The evaluation for music processing tasks is itself a topic of central importance. First of all, one requires references annotations, which are often generated by human experts in a manual process. Such annotations are typically based on an expert's subjective decisions. Furthermore, the specification of such annotations may require simplifications (e.g., the choice of chord types allowed). Finally, one may need to convert the reference annotations to fit an algorithm's output format. For example, the physical time axis (given in seconds) may be converted into a sampled time axis (given in frames). Besides musical ambiguities and annotator-dependent choices, such technical conversion may introduce additional uncertainties into the evaluation process.
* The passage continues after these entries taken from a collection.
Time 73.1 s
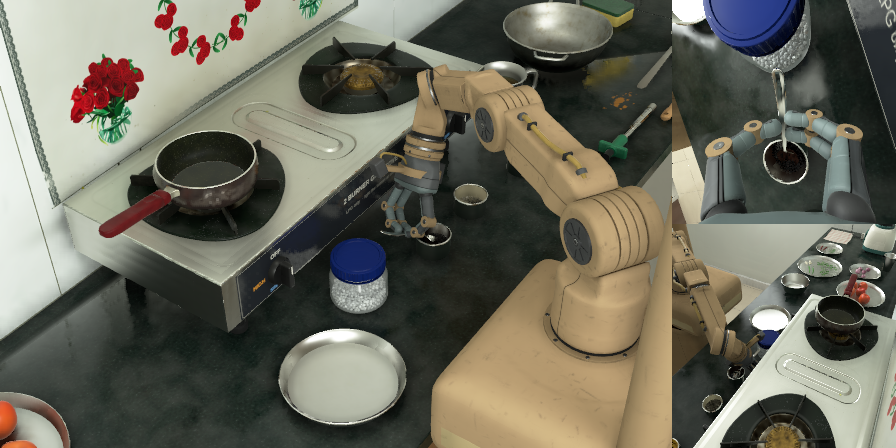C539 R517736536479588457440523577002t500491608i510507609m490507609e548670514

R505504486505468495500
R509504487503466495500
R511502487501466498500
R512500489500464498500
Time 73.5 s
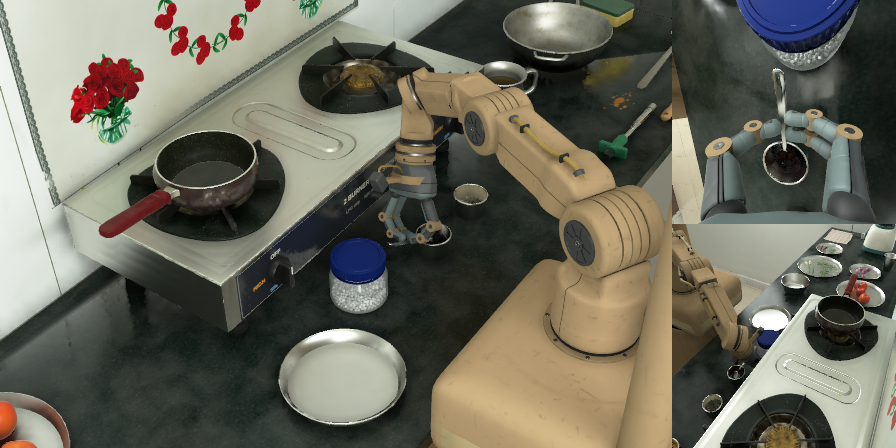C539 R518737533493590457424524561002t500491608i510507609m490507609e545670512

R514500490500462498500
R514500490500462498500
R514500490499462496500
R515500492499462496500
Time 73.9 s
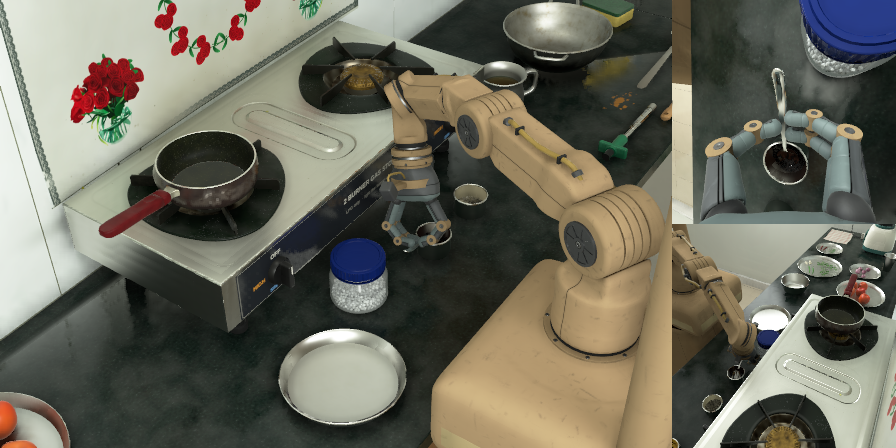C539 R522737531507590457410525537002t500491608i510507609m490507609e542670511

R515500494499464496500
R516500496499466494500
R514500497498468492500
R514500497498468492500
To give a concrete example, assume that, in our chord recognition scenario, we deal with music recordings where one has a chord change roughly every $500~\mathrm{msec}$. Furthermore, assume that our feature resolution is roughly $50~\mathrm{msec}$ ($20$ chroma features per second). Then, when evaluating on the quantized time axis, one may have quantization ambiguities for nearly $10\,\%$ of the frames, which may impact the evaluation measure by roughly $5\,\%$. In summary, one should keep the following points in mind:
Next, one requires evaluation metrics to compare reference annotations with estimations obtained from automated approaches. Expressing the behavior of an algorithm using a simple quantity is convenient and allows for optimizing the approach. In this notebook, we discussed simple precision, recall, and F-measures applied on a frame-wise level. When using such quantitative metrics, one needs to keep in mind that they only provide a glimpse on an algorithm's performance and the nature of the problem at hand. Visual comparisons (e.g., using time–chord plots) of estimation and reference annotation are a powerful way to deepen the investigations.